Entre lutte et beauté : collectif et temporalités à la 35e Biennale de São Paulo

Entre lutte et beauté : collectif et temporalités à la 35e Biennale de São Paulo

2023-09-27 13:58:55

Intitulée Chorégraphies de l’impossible, l’exposition reflète les luttes et les célébrations de la dissidence

Qu’est-ce qui définit le verbe « chorégraphier » par rapport au mouvement du corps ? La chorégraphie est-elle strictement un ensemble ou une séquence de mouvements corporels dans le but de danser ? Y aurait-il des chorégraphies de corps non humains – objets, faune et flore, technologies artificielles et plastiques ou encore immatérielles ? Que serait la chorégraphie en dehors des études et des expériences de danse ? Le mouvement des corps dans le cadre d’une revendication politique peut-il être compris comme une danse ?

Le Brésilien Castiel Vitorino. Assembler l’histoire de la vie – Musée fictif d’objets volés par la police (2023), à la 35e Biennale de São Paulo – chorégraphies de l’impossible © Levi Fanan / Fundação Bienal de São Paulo

Em chorégraphies de l’impossibleconservation de Diane Lima, Grada Kilomba, Hélio Menezes et Manuel Borja-Villel à la 35ème édition de la Biennale de São Paulo, le action du corps – individuelle ou collective – est au cœur d’un réseau de connexions qui dépasse les notions fondamentales de chorégraphie, à travers les œuvres et documents de 121 participants.

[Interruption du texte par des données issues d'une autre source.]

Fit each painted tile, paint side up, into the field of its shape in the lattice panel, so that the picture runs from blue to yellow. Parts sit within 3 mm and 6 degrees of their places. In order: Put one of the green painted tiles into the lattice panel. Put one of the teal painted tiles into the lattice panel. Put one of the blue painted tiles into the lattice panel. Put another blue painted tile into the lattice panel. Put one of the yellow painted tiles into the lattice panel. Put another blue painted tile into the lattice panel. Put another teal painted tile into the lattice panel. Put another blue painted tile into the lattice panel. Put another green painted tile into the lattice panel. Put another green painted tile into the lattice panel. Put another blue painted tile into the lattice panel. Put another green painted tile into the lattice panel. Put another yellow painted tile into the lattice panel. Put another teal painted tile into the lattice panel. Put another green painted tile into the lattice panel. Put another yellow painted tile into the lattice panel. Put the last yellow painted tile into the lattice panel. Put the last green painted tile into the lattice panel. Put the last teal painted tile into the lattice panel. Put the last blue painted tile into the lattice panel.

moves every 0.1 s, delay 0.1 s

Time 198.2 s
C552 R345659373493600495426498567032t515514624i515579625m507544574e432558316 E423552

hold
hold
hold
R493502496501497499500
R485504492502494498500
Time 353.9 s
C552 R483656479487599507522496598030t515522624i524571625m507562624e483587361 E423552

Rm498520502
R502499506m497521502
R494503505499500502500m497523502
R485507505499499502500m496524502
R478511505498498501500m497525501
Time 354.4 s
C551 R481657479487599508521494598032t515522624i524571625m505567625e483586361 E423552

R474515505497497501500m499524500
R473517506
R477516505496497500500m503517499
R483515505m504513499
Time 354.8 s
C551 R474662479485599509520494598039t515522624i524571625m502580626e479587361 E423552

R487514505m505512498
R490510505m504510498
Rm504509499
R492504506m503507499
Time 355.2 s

L’édition de la Biennale de São Paulo, qui met en vedette trois commissaires noirs et la plus grande représentation de participants non blancs de l’histoire, affirme ces présences non seulement comme une occupation physique mais aussi comme une ouverture symbolique de l’espace à diverses visions du monde.

Les impossibilités abordées dans l’exposition concernent dans une large mesure les conditions sociales imposées à certains groupes historiquement minoritaires – les noirs, les indigènes, les LGBTQIAPN+, entre autres croisements de corps qui s’écartent de la norme. Dans une grande diversité d’approches et de poétiques retrouvées dans l’exposition, il est possible d’affirmer que pour chaque logique de domination, il existe de multiples formes de déviation et de résistance.

La chorégraphie en tant que système de mouvements configurables collectivement – ​​avec des veines sociales et pas seulement artistiques – prend voix dans l’exposition à travers les mouvements sociaux ou les archives et les œuvres qui en découlent. UN Occupation de la cuisine le 9 juillet, par exemple, est installé au premier étage du pavillon avec un restaurant qui peut être fréquenté par tous les visiteurs et collaborateurs tout au long de l’exposition. Partie de Mouvement des sans-abri du centre-ville – MSTCla Cuisine expose également ses affiches sur la lutte pour le logement et le droit à une alimentation de qualité.

Suite aux photographies du Archives photographiques Zumví Afro, il existe des témoignages de la vie quotidienne et politique des noirs au Brésil – plus précisément à Bahia. Fondée en 1990 par Lázaro Roberto, Ademar Marques et Raimundo Monteiro, les archives basées à Salvador comptent plus de 30 000 photographies – en plus des documents -, et leur extension va de l’intimité des foyers brésiliens aux enregistrements des manifestations politiques. On note également la présence de Front du 3 févrierdans une installation multimédia avec narration et archives retraçant ses interventions dans des espaces très circulés, dénonçant à plusieurs reprises le racisme et faisant écho à la lutte du mouvement noir.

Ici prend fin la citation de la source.